Think Thermomix. I’m assuming you know about Thermomix. If not, and you’ve been living in a cave, Thermomix is a high end kitchen appliance that pretty much does everything in the kitchen other than wash your dishes for you. This product is $2000. Whether it’s worth the $2000, well that’s up to the purchaser. They have no problems selling them so apparently its value is perceived by the public. There are plenty of cheaper versions on the market that do relatively the same thing that the Thermo does, so why hasn’t that impacted the sale of Thermo?

Perceived value.

People believe that Thermo is the superior product, therefore it’s the superior product…

I’m sure that this belief originally started because it was unique, it followed through with what it promised, it had good functionality, and it demonstrated its ability to add value to a persons life…who doesn’t want frozen margaritas and risotto on demand? However now you ask people why they want one its rarely has to do with its functionality and more to do with the fact that everyone talks about how ‘amazing’ they are.

I think we can learn a lot from the success of items like Thermomix to shift the perception of professional value in business…

In a professional skills setting, Accounting and IT are often seen as complex functions (i.e.: unique). The technical jargon that goes along with them is often confusing. So the perception of value for people that can understand this world and speak the language is high (i.e.: follow through and functionality). And rightly so. If you are adding unique value to business that no one else provides then Woo and Hoo you’re on the right side of keeping your job and doing the right thing for your company.

If you are doing a job that anyone can do…then the value decreases.

When I look at the Human Resources profession I see all of these aspects of a good and valuable ‘product’. They have a unique skill set, they navigate complexity, they follow through with good functionality….but have they demonstrated the capacity to add unique value to someone’s life (someone being the business bosses of course). This is where this historical origins of HR have let us down. HR left the personnel department about 30 years ago…unfortunately the perception of HR, and some people in HR, did not.

I’ve worked as a strategic HR professional for most of my HR career. This means that I come up with workforce strategies that align directly to the long term goals and operational outcomes of the particular business I’m working for at the time. However when I introduce myself at a party and say I’m HR I’m bombarded with questions about people’s resumes, contracts or payroll concerns. When I explain that’s not what I do in my role they look at me confused and state “but aren’t you HR?”. Well that’s if they don’t tell me that they hate HR and walk away of course.
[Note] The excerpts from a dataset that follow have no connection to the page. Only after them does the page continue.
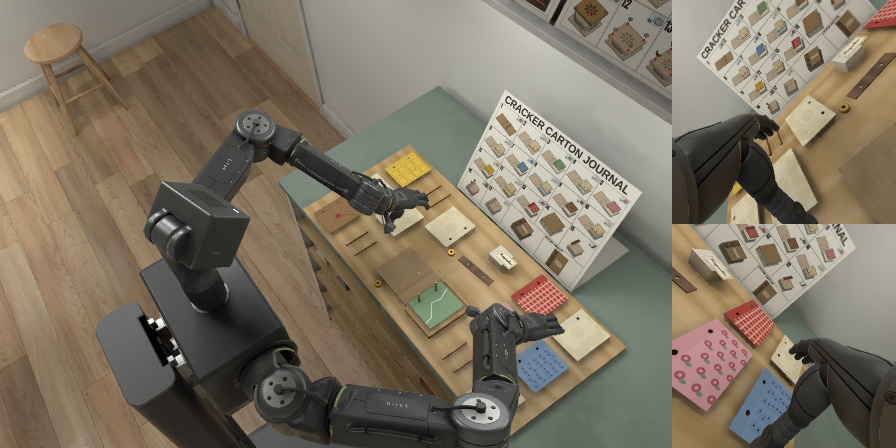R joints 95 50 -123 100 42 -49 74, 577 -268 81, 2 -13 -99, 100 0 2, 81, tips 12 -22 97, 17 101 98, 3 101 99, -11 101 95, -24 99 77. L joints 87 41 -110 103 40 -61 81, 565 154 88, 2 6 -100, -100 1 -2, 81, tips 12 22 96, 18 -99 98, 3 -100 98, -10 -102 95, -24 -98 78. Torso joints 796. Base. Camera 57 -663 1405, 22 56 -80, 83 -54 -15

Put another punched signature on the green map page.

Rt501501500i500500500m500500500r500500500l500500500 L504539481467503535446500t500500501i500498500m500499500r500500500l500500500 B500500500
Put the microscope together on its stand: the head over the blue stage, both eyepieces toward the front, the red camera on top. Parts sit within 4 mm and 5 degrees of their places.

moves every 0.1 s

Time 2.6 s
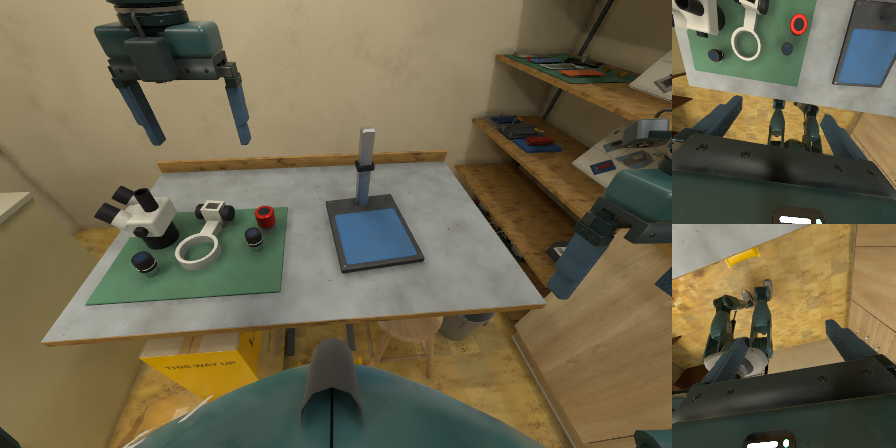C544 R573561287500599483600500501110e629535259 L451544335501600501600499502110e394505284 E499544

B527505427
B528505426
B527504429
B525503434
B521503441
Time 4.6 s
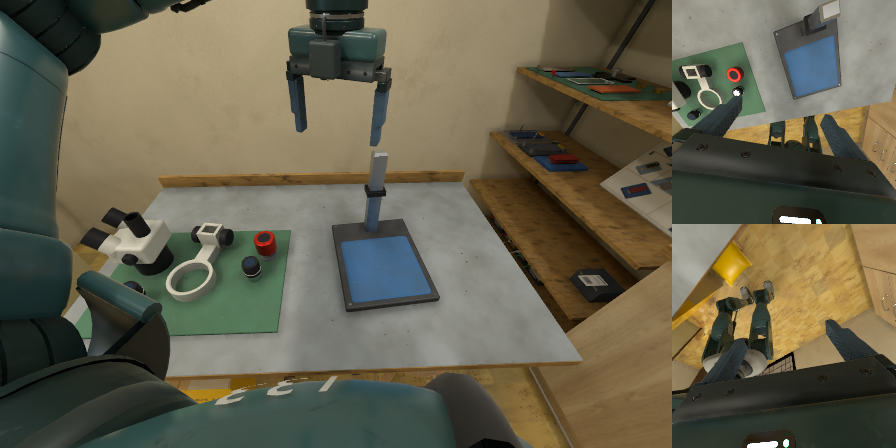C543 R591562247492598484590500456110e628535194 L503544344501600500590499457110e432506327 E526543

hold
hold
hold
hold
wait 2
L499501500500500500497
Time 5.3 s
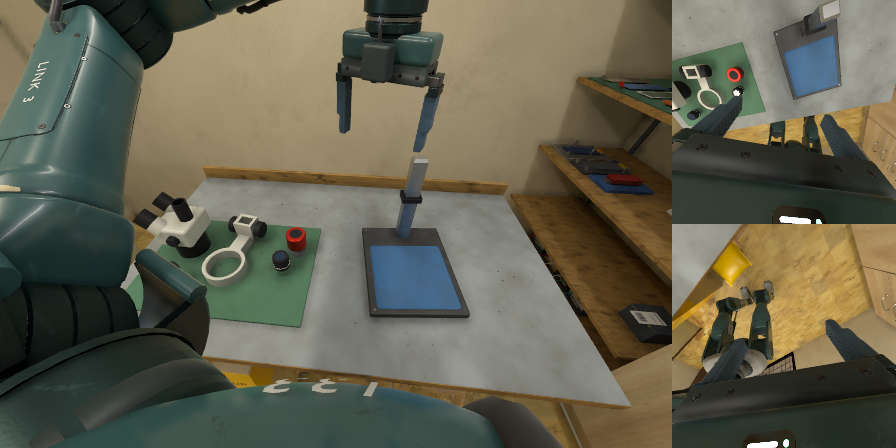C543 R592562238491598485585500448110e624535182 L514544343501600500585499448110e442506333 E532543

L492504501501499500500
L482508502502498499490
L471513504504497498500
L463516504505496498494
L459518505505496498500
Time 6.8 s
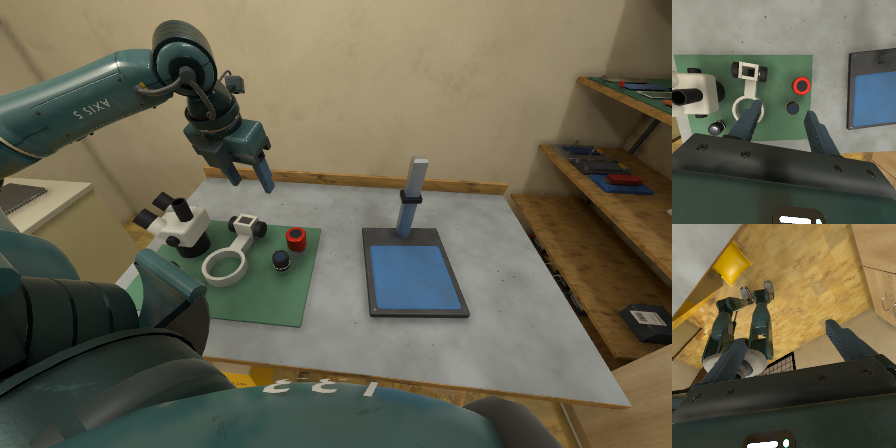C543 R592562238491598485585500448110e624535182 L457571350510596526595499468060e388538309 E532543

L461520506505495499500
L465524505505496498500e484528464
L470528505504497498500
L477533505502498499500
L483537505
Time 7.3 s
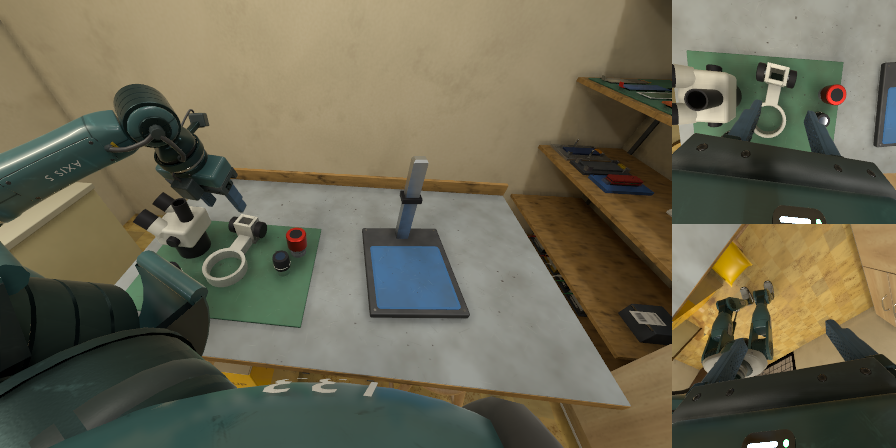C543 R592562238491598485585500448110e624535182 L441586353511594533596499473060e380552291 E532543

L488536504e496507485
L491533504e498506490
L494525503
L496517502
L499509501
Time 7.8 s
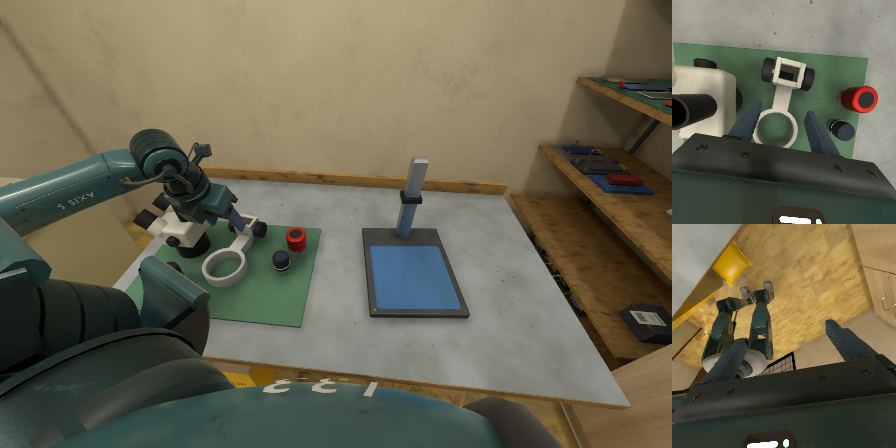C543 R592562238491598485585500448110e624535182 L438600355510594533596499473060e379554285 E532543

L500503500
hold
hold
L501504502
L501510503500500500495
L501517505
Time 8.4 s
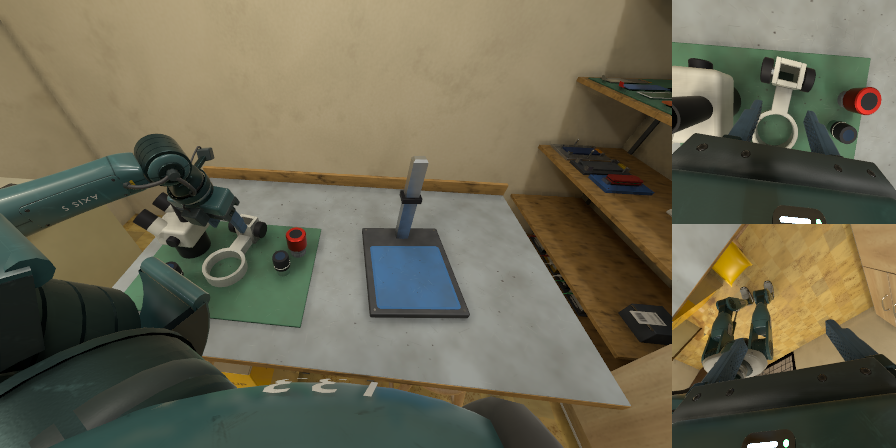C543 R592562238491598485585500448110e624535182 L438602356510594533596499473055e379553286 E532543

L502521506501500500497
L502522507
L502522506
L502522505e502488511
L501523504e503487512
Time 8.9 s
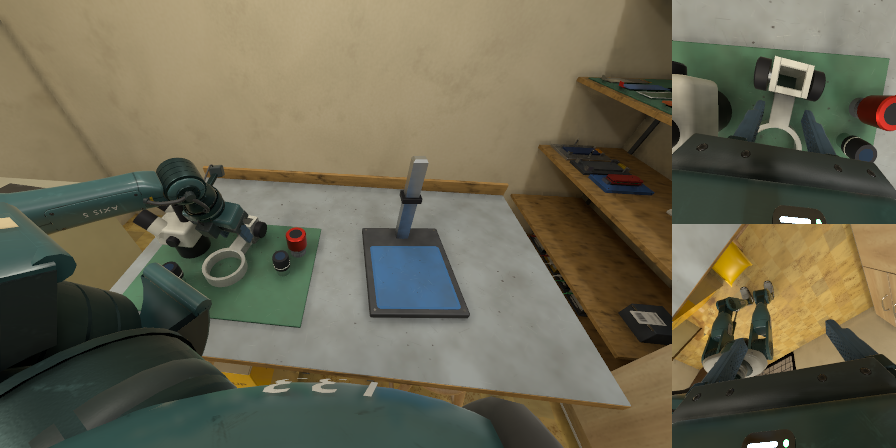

Sigh…. I think we need a new PR team!

As HR professionals we need to be working hard to show our unique value to our business. When we show value we are valued. Our businesses perception of value will change as more and more highly skilled HR professionals stop doing the paperwork and start enabling the growth and success of the business.

Great Administration Officers are absolute gold in a business so allow them to demonstrate their unique value and do the administration while HR demonstrates their unique value and initiates culture change. We should all contribute the skills and gifts that we have to contribute instead of doing someone else’s job just because that’s what’s ‘needed’ at the time.

I have a pollyanna approach to life so I know we can change perceived value. And I’m a realist so I know takes time, blood, sweat and tears.

If your business isn’t valuing your profession, perhaps it’s time to change that. It starts with each of us taking a stand and demonstrating the unique value of our profession.

Let’s stop doing each other’s jobs and accept the unique skills and gifts that we have to give are valuable.